Was she, perhaps, in need of a little extra income, I wondered. But it seemed an ungenerous thought and I put it out of my mind.
Snow Country
The train came out of the long tunnel into the snow country. The earth lay white under the night sky. The train pulled up at a signal stop. A girl who had been sitting on the other side of the car came over and opened the window in front of Shimamura. The snowy cold poured in.
Yasunari Kawabata (1899–1972)
5
Not long before I left Japan I took the train through the mountains to the city of Kanazawa on the coast of the Japan Sea, a stretch of country immortalized by the Nobel Prize–winning author Yasunari Kawabata in his 1937 novel,
Snow Country.
The celebrated first sentences evoke a landscape buried deep in snow, white and magical.
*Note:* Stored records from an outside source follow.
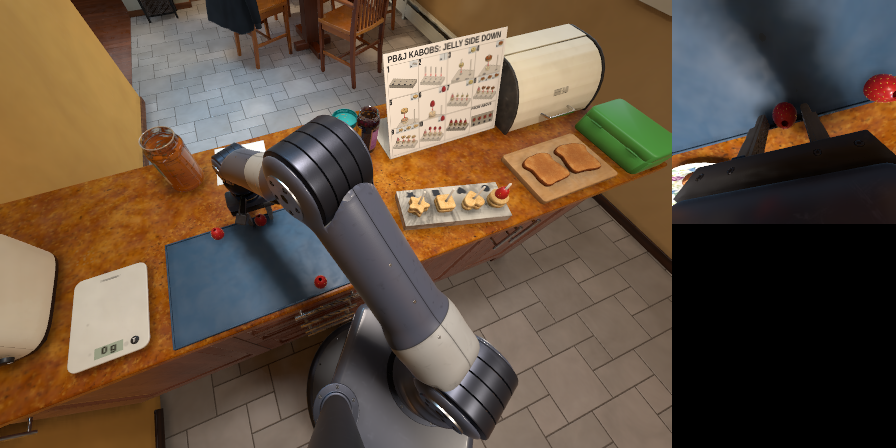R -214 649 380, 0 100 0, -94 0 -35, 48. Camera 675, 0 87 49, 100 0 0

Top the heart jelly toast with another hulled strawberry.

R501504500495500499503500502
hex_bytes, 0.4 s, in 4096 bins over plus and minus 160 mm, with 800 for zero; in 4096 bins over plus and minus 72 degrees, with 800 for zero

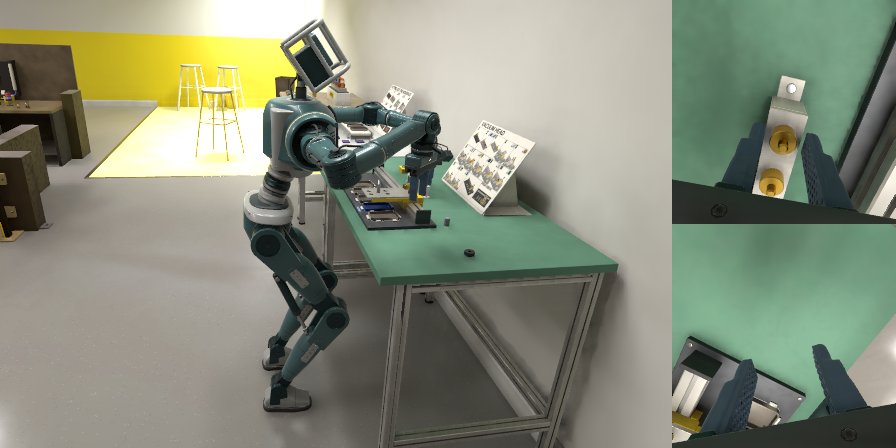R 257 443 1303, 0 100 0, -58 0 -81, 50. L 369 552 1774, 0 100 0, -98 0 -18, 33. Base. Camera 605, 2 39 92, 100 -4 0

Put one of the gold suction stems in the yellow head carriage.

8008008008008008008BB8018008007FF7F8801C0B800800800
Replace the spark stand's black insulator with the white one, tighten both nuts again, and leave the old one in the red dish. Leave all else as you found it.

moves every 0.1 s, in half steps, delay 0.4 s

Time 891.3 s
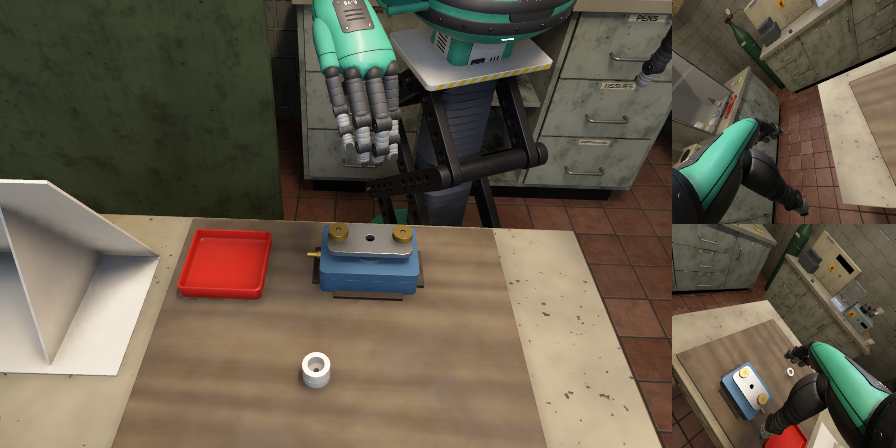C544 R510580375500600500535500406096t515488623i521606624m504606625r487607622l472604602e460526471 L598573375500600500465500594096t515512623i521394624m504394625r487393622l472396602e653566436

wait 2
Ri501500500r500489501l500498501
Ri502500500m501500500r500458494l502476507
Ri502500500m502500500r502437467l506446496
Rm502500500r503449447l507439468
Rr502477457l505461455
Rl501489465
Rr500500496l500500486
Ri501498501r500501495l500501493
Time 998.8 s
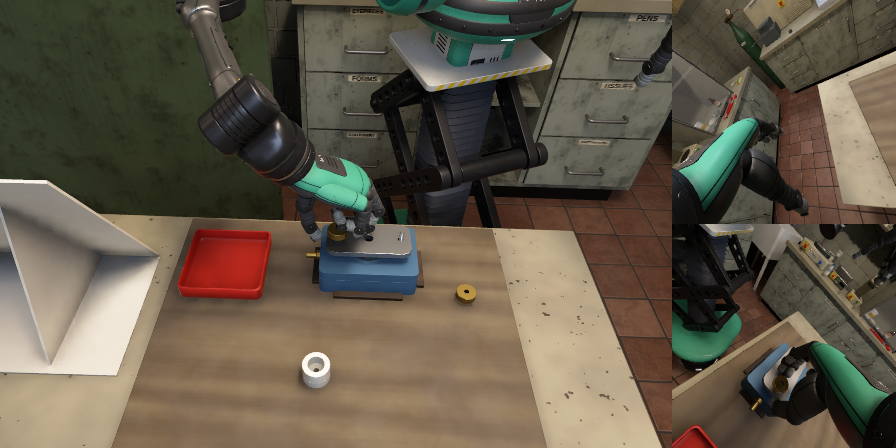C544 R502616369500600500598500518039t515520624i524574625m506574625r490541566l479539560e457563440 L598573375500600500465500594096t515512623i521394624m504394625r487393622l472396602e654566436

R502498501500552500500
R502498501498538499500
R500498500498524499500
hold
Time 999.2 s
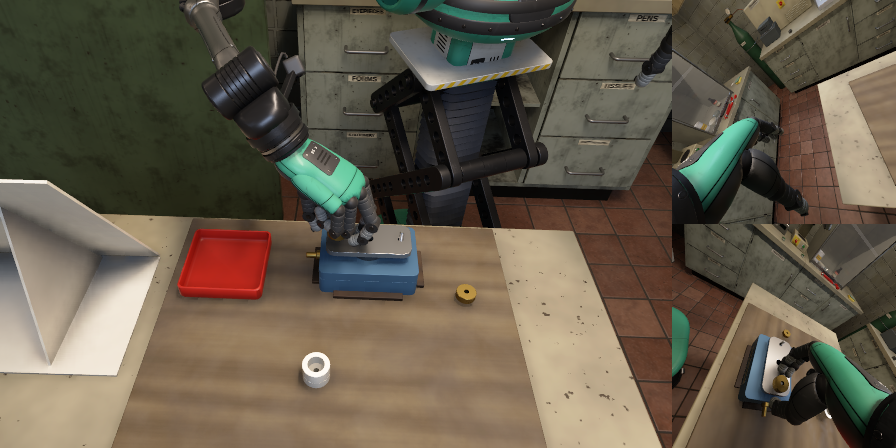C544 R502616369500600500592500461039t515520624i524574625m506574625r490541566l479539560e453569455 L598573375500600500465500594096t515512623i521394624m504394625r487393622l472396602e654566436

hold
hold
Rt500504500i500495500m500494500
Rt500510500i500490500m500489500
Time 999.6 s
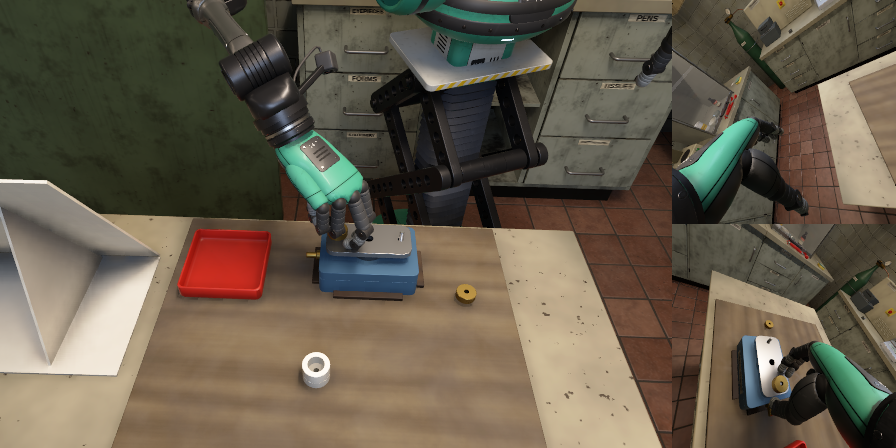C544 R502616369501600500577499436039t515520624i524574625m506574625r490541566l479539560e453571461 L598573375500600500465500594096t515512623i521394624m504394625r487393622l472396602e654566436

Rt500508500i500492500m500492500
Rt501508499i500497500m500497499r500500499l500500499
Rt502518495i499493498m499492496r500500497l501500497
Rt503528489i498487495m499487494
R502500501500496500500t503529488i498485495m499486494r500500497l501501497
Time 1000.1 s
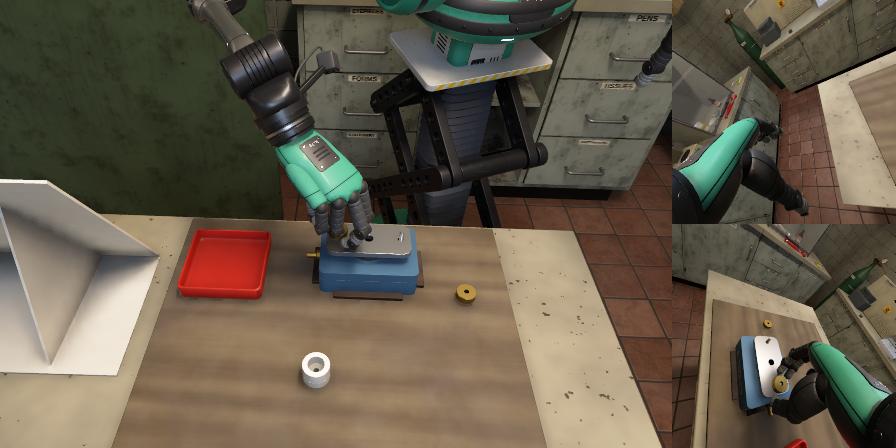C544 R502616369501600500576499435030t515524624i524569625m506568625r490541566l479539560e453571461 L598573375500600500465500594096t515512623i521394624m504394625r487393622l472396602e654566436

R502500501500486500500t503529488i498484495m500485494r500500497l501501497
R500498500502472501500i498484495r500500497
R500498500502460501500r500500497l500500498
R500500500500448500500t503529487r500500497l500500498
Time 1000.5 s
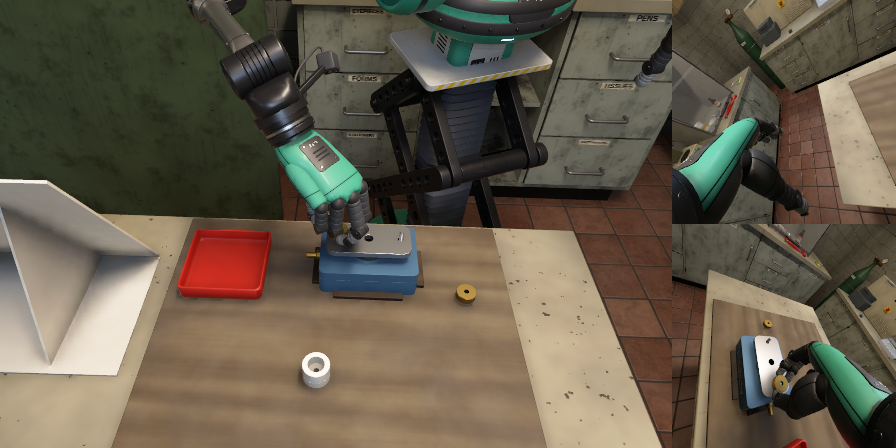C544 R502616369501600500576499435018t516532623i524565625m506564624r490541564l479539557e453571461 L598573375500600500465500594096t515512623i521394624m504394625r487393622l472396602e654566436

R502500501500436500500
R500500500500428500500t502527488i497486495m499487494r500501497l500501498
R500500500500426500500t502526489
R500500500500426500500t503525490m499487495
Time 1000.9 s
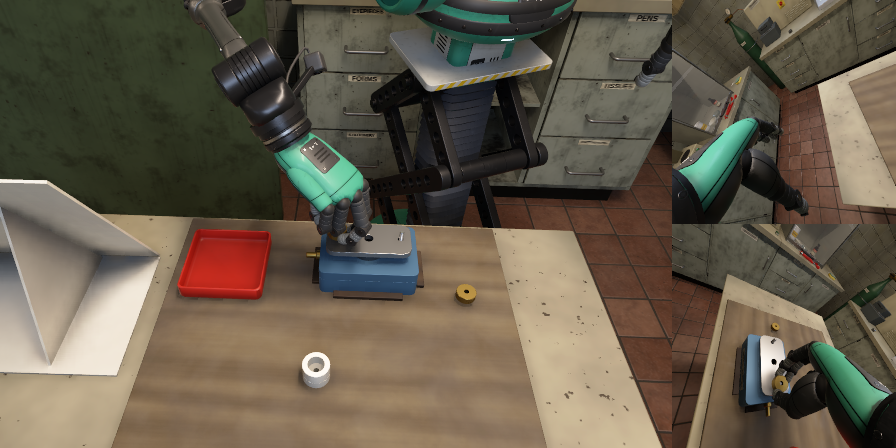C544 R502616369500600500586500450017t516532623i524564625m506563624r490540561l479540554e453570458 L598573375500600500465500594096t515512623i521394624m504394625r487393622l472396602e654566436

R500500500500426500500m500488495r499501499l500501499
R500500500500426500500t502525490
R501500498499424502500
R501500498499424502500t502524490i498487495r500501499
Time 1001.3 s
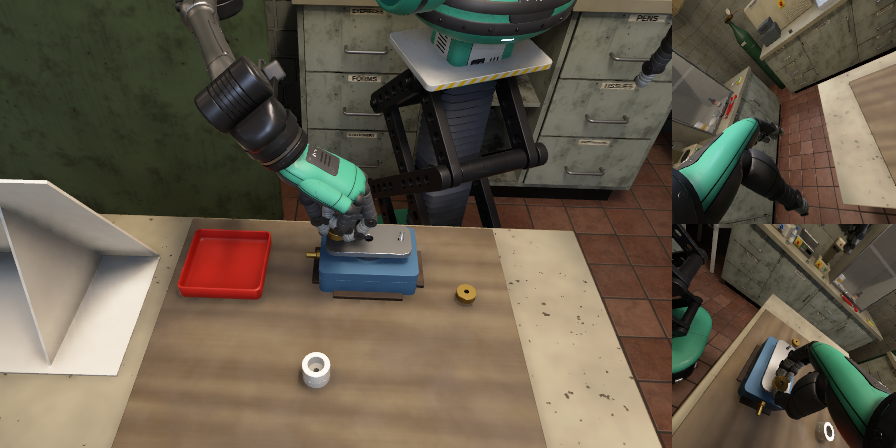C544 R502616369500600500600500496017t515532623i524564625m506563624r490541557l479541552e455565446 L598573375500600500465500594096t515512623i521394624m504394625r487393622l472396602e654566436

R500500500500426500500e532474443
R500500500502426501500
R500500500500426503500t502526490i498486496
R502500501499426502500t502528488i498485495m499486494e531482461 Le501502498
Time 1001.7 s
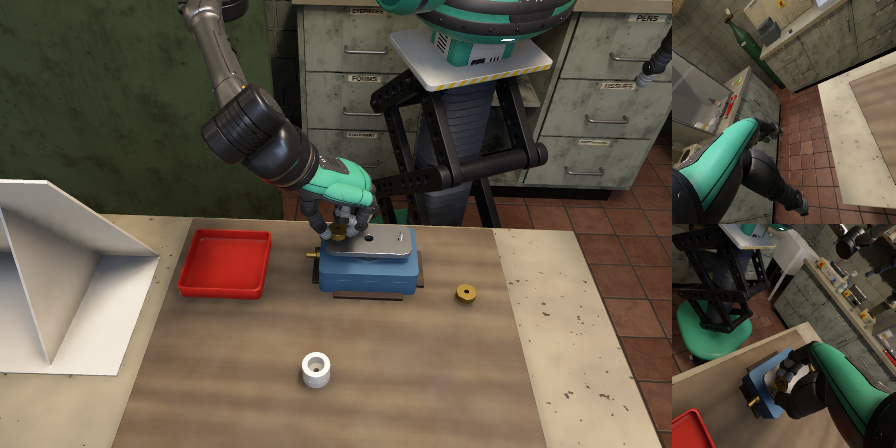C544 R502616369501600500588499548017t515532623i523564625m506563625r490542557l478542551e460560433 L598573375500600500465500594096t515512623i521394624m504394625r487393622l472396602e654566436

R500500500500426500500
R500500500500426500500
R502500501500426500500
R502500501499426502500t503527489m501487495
When Kawabata was writing, men went on solitary excursions to the Snow Country to take the waters and enjoy the companionship of the beautiful white-skinned geisha. Many formed relationships there. But for the geisha who foolishly allowed themselves to fall in love, it was a lonely existence. They would be left pining for months, waiting for the day when their lover stepped unannounced off a train from Tokyo to spend a few precious hours with them—a poignant image which the words “snow country” also evoke. Kawabata’s novel is about one such wealthy dilettante and the geisha who loves him.